How Much Should a Freelance Web Developer Charge Per Hour? (2026 Guide)
"What's the going rate for a freelance web developer?" has no single answer, because two developers with the same years of experience can charge wildly different rates depending on one thing most rate guides bury: your tech stack. Here are the real 2026 numbers by experience and by technology, plus how to set a rate that reflects your actual value.
The short answer (2026 ranges)
US freelance web developers broadly charge $50–$150/hour, with the median sitting around $85/hour. Broken down by experience:
| Experience | Typical hourly range |
|---|---|
| Junior (0–2 years) | $30 – $60 |
| Mid-level (3–5 years) | $60 – $100 |
| Senior (5–7+ years) | $100 – $160 |
| Top-tier / specialist (10+ years) | $150 – $250+ |
Seniority alone tends to add a 40–65% premium, and a senior developer often delivers in a fraction of the time with fewer bugs — so a higher hourly rate frequently means a lower total project cost.
Your tech stack changes everything
This is the part juniors underestimate. What you build in moves your rate more than a year or two of experience:
| Stack / specialty | Typical hourly range |
|---|---|
| WordPress / PHP | $40 – $80 |
| Node.js (backend) | $70 – $140 |
| React / Next.js | $75 – $150 |
| iOS / Swift | $80 – $160 |
| DevOps / cloud (AWS, Azure, GCP) | $90 – $180 |
| AI / ML | $100 – $250+ |
WordPress sits low not because the work is easy, but because the supply of WordPress developers is huge relative to demand. Scarce, high-demand skills (DevOps, AI/ML, niche stacks like Rust or Solidity) command 20–40% premiums for exactly the opposite reason.
Platforms quietly cut your rate
Where you find clients matters too. Bidding marketplaces like Upwork typically pull rates 20–30% below what the same developer earns from direct clients — you're trading margin for steady deal flow. The averages you see quoted on those platforms ($61–$80/hour) sit well below what experienced developers charge working directly.
Why you shouldn't just copy the median
An $85/hour median knows nothing about your expenses, your unpaid admin time, your tax, or how many hours you can realistically bill. Two developers at $85/hour can have completely different outcomes — one thriving, one barely covering costs — because their real numbers differ.

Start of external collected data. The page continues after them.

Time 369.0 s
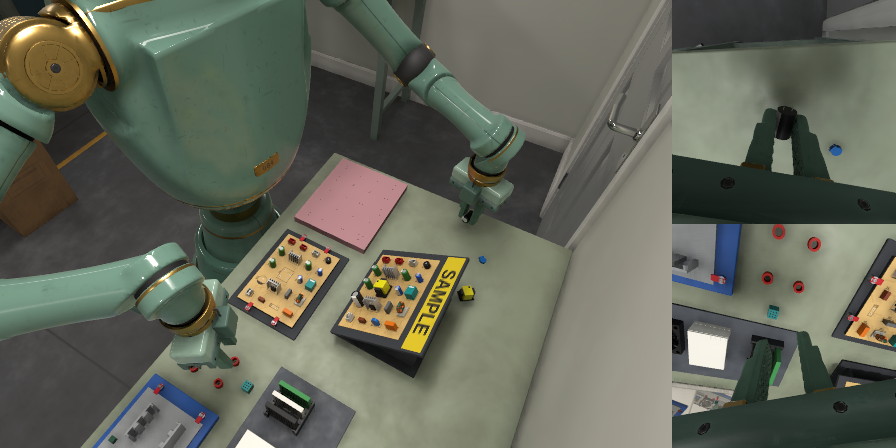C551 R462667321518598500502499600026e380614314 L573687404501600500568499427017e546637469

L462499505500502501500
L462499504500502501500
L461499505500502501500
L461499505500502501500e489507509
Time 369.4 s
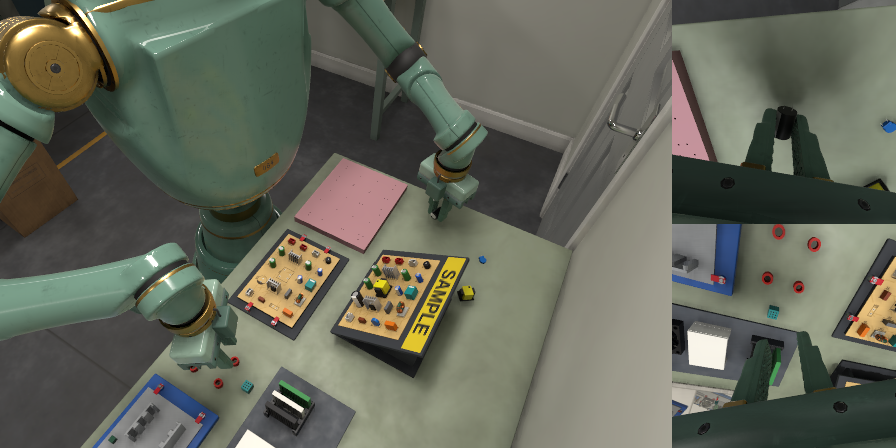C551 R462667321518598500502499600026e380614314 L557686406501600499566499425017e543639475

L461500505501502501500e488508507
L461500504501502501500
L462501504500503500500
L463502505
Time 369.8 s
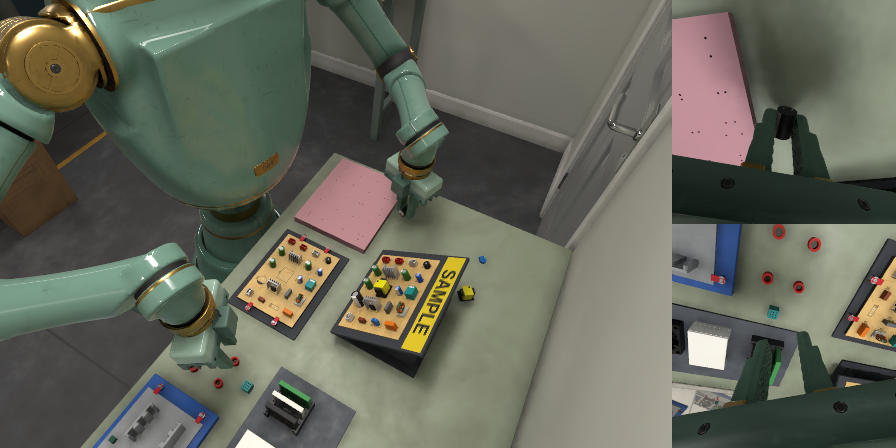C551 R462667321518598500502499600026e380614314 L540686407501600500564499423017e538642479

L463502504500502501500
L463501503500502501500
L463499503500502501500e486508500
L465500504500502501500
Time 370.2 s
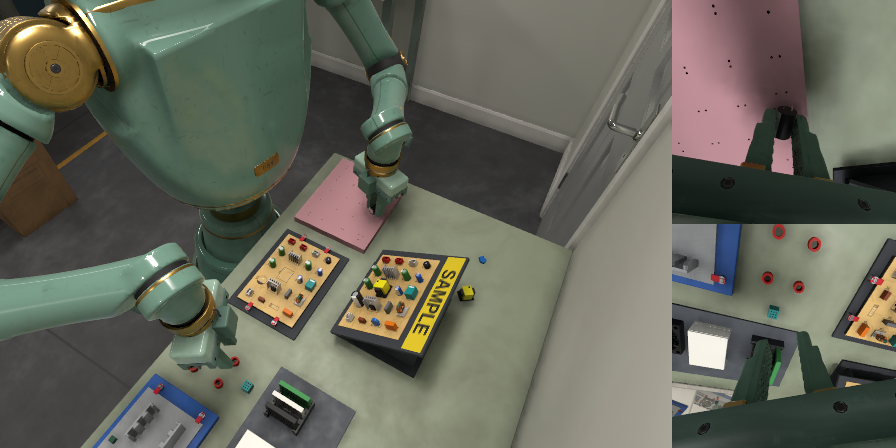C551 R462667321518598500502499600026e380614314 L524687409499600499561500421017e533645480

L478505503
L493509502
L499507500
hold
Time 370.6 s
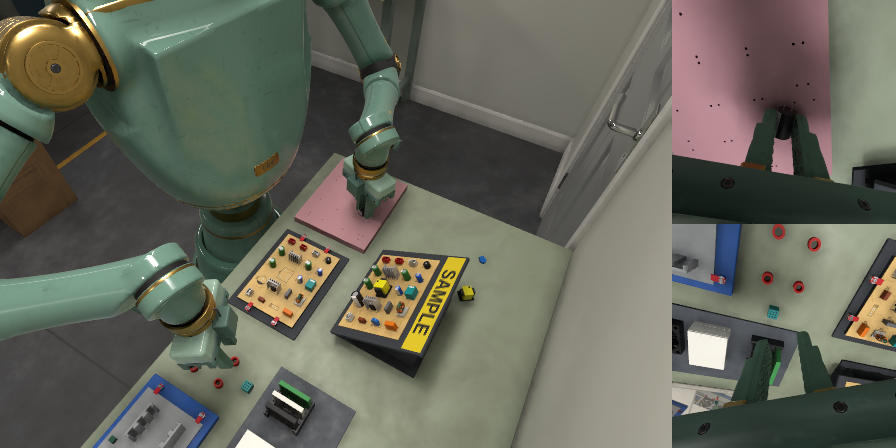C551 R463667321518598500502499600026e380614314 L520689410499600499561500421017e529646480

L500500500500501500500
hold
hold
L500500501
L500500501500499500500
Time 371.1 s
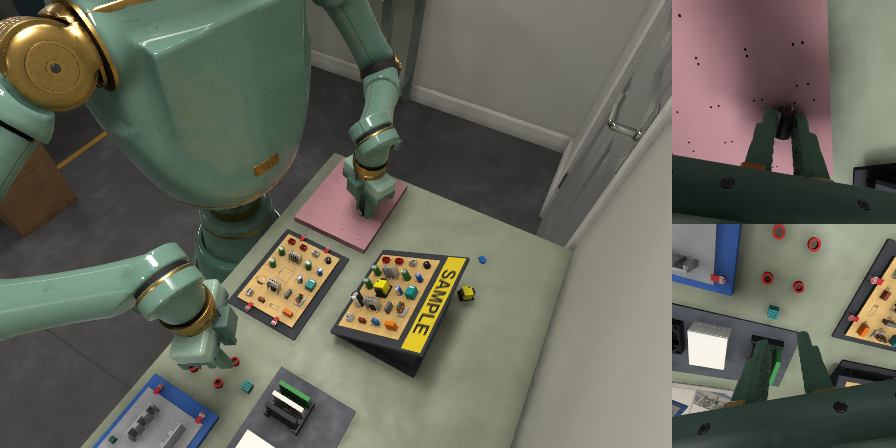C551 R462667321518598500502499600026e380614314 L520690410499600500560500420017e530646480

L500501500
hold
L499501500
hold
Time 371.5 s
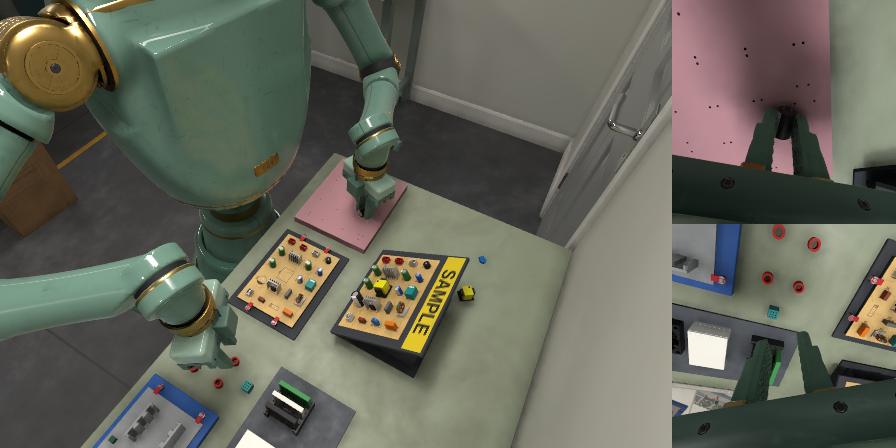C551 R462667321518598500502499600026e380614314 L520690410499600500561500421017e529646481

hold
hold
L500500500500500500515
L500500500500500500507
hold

Set your rate from your situation, not a benchmark. The Hourly Rate Calculator works backwards from your target income, expenses, time off, and tax — then compare the result against the ranges above to sanity-check it.
What lifts you up the range
- A scarce, in-demand stack — the single biggest lever, as the table shows.
- Speed and reliability — clients pay for fewer bugs, less hand-holding, and on-time delivery.
- Direct relationships over bidding platforms.
- Outcome framing — "I'll ship a fast, conversion-ready site" beats "I write code by the hour."
Once you're confident estimating projects, many developers move from hourly to fixed or value-based pricing so getting faster doesn't shrink their income — see our guide on hourly vs fixed-price.
Common mistakes
- Pricing on years of experience alone and ignoring how much your stack is worth.
- Living on bidding platforms and accepting their 20–30% haircut indefinitely.
- Charging hourly while getting faster every year — quietly capping your own income.
- Never revisiting your rate as you add in-demand skills. (Here's how to raise it.)
Frequently asked questions
What should a junior developer charge? Around $30–$60/hour in 2026, then climb quickly as you specialize and build a portfolio.
Why do WordPress developers earn less than React developers? Supply and demand — far more WordPress developers exist relative to the work, which pushes rates down.
Hourly or fixed price? Hourly while scope is unclear; fixed once you can estimate confidently — and pad fixed quotes for scope creep.